Table 3: Performance of Optimized Designs for Different Port Configurations (MMC Phase)
Case Port Layout Description Average Temp. \(\Psi\) (K) Maximum Temp. \(T_{max}\) (K)
A Inlets top-left/bottom-right; Outlets bottom-left/top-right 297.13 299.97
B Inlets top-left/top-right; Outlets bottom-left/bottom-right 297.25 300.42
C Inlets left side; Outlets right side 297.00 300.04
D Inlets top-left/bottom-left; Outlets top-right/bottom-right 296.97 299.68

Case D, with inlets on the left edge and outlets on the right edge, achieved the best cooling performance. The optimized channel layout effectively distributed flow across the entire plate, particularly through the high-heat zones. The subsequent density-based refinement of Case D (resulting in Case E) further improved the design by smoothing irregularities and subtly adjusting the channel network, yielding a final average temperature of 296.74 K.

2.3 Performance Benchmark Against Conventional Designs

To validate the superiority of the topology-optimized design, Case E was compared against two traditional serpentine/grid channel layouts with the same fluid volume fraction.
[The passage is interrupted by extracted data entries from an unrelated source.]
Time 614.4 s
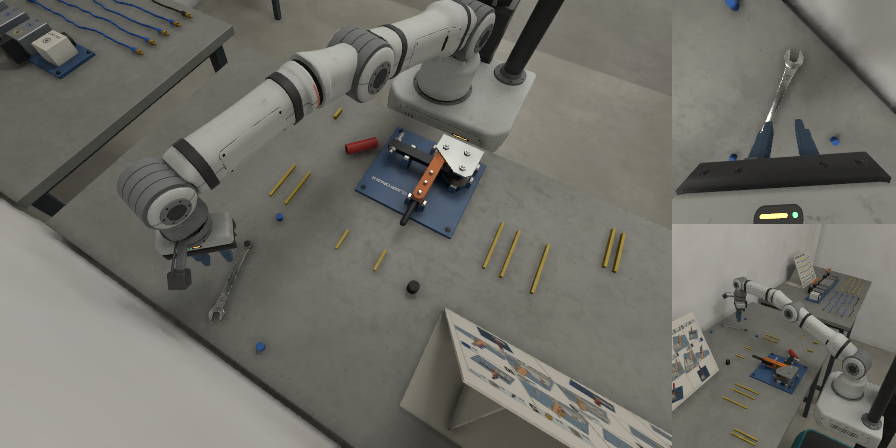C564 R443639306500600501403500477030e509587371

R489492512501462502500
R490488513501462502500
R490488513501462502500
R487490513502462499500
The results are striking and underscore the value of the optimization framework for EV battery pack thermal management.

Table 4: Benchmark Comparison: Optimized vs. Conventional Channel Designs
Design Average Temp. \(\Psi\) (K) Maximum Temp. \(T_{max}\) (K) Flow Dissipation \(J\) (kg·m²/s³) Key Flow Feature
Traditional Grid 1 303.63 323.30 2.44 \(\times 10^{-7}\) Low-velocity stagnation zones in center, poor heat extraction.
Traditional Grid 2 303.96 317.00 2.10 \(\times 10^{-7}\) Improved over Grid 1 but still has localized hot spots.
Case E (MMC-Density Optimized) 296.74 299.06 3.40 \(\times 10^{-7}\) Highly distributed flow network; avoids stagnation; excellent thermal uniformity.
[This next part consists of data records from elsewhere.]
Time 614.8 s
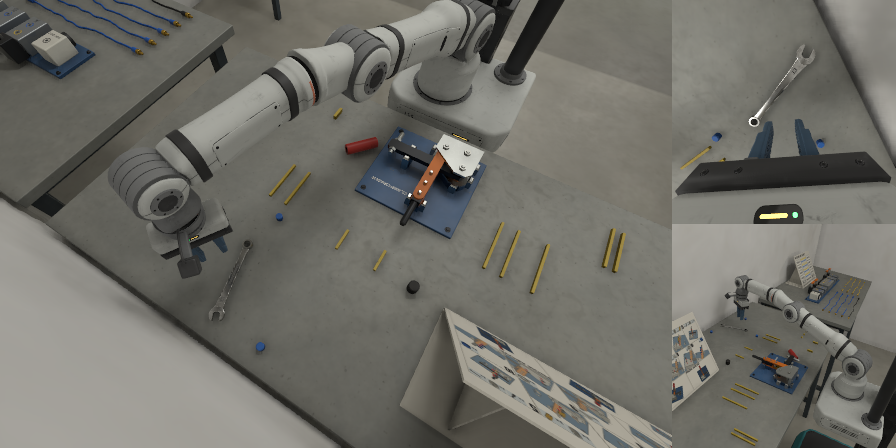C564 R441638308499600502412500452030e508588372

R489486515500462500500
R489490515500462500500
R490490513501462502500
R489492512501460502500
The performance improvement is substantial. Compared to the best traditional design, the topology-optimized channel reduced the average plate temperature by approximately 6.89 K and, more critically, lowered the peak temperature by about 24.24 K. This dramatic reduction in peak temperature is vital for preventing hotspot-induced damage within the EV battery pack. The optimized design achieves this by creating a complex, branched network that maintains adequate flow velocity throughout the domain, ensuring efficient heat advection from all heated regions.

3. Conclusion and Perspectives

This work successfully demonstrates a two-stage topology optimization strategy for designing liquid cooling channels for EV battery pack thermal management systems. The hybrid MMC-Density approach proves highly effective: the MMC method provides an excellent, smooth initial channel layout through geometric component manipulation, while the subsequent density-based refinement polishes the design for ultimate performance. The framework systematically addresses practical considerations, such as the impact of inlet/outlet port locations, guiding better system-level design decisions.

The optimized channels outperform conventional grid-based layouts by a significant margin, offering markedly lower average and, crucially, maximum temperatures. This directly translates to enhanced battery safety, longevity, and performance consistency. The methods and results presented here provide a powerful computational design tool for developing next-generation thermal management solutions for high-density EV battery packs. Future work will involve extending the optimization to full 3D models, incorporating transient thermal loads, and considering multi-objective formulations that simultaneously minimize temperature, pressure drop, and manufacturing cost.